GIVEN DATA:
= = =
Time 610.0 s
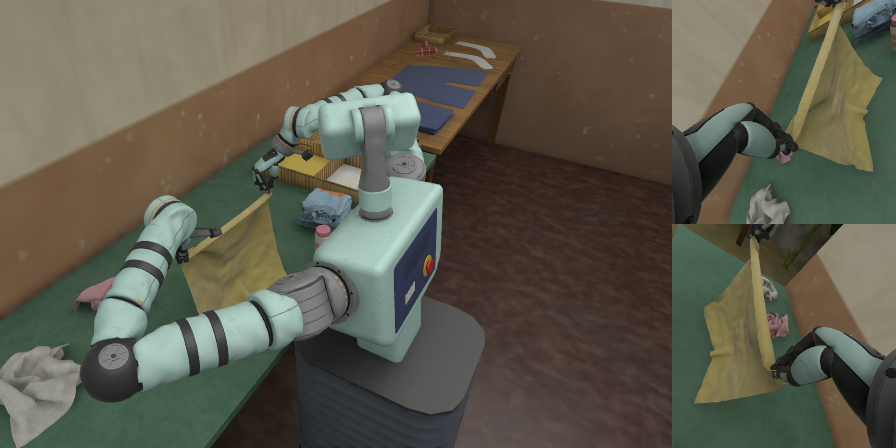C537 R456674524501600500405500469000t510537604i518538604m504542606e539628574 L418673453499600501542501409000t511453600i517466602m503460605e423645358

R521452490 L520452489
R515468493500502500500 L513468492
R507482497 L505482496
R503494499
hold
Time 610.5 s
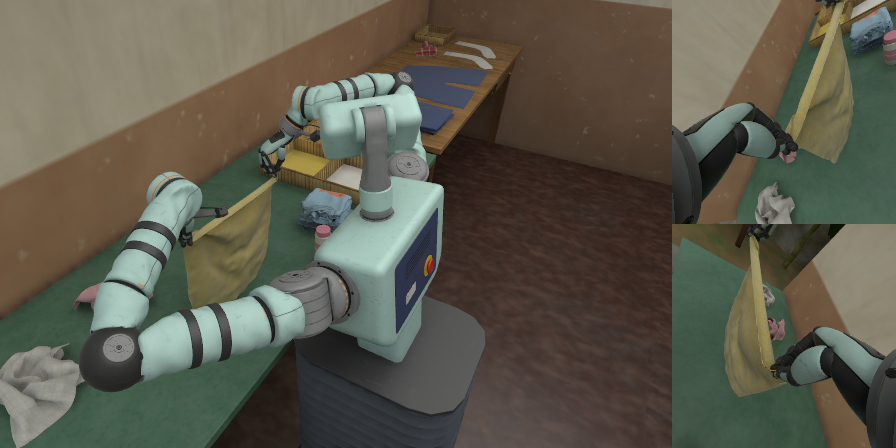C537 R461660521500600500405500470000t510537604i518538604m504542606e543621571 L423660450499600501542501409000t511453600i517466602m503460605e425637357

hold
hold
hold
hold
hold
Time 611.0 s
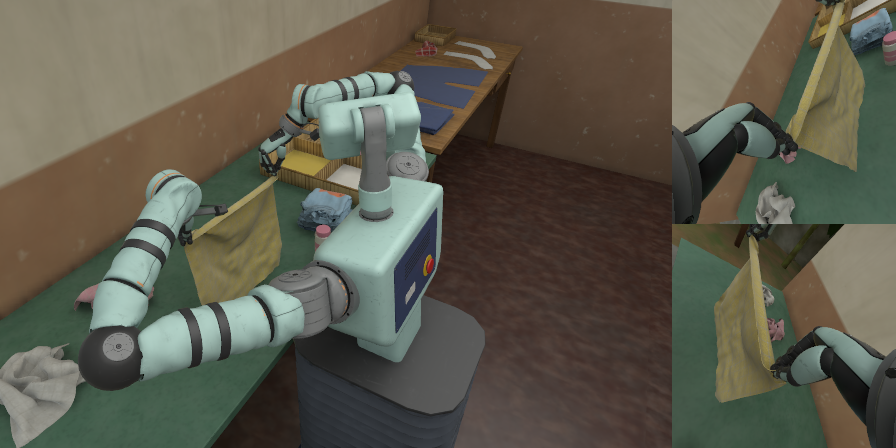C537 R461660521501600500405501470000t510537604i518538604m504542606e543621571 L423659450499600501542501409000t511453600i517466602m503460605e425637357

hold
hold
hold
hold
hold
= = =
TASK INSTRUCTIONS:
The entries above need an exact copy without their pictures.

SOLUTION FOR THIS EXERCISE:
Time 610.0 s
C537 R456674524501600500405500469000t510537604i518538604m504542606e539628574 L418673453499600501542501409000t511453600i517466602m503460605e423645358

R521452490 L520452489
R515468493500502500500 L513468492
R507482497 L505482496
R503494499
hold
Time 610.5 s
C537 R461660521500600500405500470000t510537604i518538604m504542606e543621571 L423660450499600501542501409000t511453600i517466602m503460605e425637357

hold
hold
hold
hold
hold
Time 611.0 s
C537 R461660521501600500405501470000t510537604i518538604m504542606e543621571 L423659450499600501542501409000t511453600i517466602m503460605e425637357

hold
hold
hold
hold
hold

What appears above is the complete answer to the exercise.